Additionally, HR is often slow to act because it reports to business leaders and board members — just like any other department. We are not independent entities, and we must ask for permission before we fire someone for cause. If we had the power and purview to discipline or fire someone on demand and without apology, we might do it. But there is no one in HR who isn’t waylaid by bureaucracy and politics like the rest of the company.
While employers have a legal obligation to prevent hostile work environments and address sexual harassment claims, your local HR representative will not force the CEO to fire someone. At best, HR is there to oversee an investigation.
At worse, they sweep it under the rug.
What to do if HR fails you
What happens if you find yourself like Maya and wondering if your sexual harassment investigation fell into a black hole? Or what if it feels like you have little power in the process as you wait? Kate Bischoff, a Minneapolis-based employment attorney who works with employers and employees to resolve sexual harassment complaints, advises that you don’t have to go to HR, adding that if you feel that your manager is more likely to have your back, you can report the incident to them too.
”While no one aside from the harasser wanted this to happen to you,” she adds, “it may feel like everyone is working against you once you report.
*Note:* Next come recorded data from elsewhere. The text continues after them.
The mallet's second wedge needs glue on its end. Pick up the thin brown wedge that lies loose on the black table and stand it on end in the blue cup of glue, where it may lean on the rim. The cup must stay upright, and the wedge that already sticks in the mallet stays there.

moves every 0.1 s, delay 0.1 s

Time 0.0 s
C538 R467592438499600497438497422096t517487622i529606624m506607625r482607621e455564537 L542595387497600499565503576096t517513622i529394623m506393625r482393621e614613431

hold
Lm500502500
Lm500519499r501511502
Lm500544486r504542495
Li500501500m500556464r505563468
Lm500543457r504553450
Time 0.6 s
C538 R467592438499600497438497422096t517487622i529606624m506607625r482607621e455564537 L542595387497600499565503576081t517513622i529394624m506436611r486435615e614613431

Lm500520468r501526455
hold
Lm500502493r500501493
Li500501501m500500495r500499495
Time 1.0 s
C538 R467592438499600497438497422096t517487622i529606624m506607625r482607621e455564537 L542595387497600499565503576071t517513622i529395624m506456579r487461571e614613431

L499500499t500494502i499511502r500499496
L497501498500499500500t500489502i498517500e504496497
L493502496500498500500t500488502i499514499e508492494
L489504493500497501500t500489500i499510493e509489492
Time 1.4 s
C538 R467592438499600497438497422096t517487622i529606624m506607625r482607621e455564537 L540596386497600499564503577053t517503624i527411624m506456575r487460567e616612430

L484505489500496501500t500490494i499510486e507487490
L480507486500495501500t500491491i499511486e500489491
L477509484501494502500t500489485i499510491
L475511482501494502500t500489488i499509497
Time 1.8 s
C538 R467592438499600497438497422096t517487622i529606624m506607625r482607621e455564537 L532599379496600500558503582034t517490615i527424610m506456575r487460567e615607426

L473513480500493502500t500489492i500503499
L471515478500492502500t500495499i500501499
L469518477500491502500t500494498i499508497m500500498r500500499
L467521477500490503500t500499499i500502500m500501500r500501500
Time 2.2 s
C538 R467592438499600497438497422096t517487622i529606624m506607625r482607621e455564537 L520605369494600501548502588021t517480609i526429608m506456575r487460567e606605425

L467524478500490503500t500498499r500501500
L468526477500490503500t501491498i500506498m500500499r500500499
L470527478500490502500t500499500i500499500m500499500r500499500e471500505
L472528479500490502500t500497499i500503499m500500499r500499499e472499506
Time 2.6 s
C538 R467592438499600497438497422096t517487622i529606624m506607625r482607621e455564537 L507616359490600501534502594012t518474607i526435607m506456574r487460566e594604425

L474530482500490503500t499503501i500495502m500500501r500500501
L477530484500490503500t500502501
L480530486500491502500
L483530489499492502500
If they are, you may have a retaliation claim,” referring to any punishment an employee might experience after reporting discrimination or harassment. Retaliation claims are filed with the Equal Employment Opportunity Commission, and I’d recommend hiring a lawyer if you plan on going this route to help you gather evidence and whatever else you might need. Keep in mind that filing a complaint is still a risk: History shows us that there are no guarantees that an investigation will end in your favor.
It’s hard to know what one can do in situations like this where you feel — and in many ways are — powerless. Some of it comes down to resources at your disposal. If you’ve been harassed, follow your company’s protocols and report the incident to HR, but be ready to channel your inner Susan Fowler and contact a lawyer or the National Women’s Law Center for legal help. Also, find a mentor and confide in that person about your job circumstances and career prospects — it might make you feel like you’re less alone in navigating this. While the investigation takes place, don’t quit on your career. Not that most workers can afford to quit. That’s why most have jobs in the first place.
One thing is for sure: Rushing to meet with HR is not going to stop sexual harassment. The fix is in, and it’s still on the side of your employer.
*Name has been changed.
Laurie Ruettimann is a former HR leader turned writer, speaker, and consultant known for her common sense style and straightforward approach to workforce issues. Her next book, Let’s Fix Work, will be published by Henry Holt in late 2020.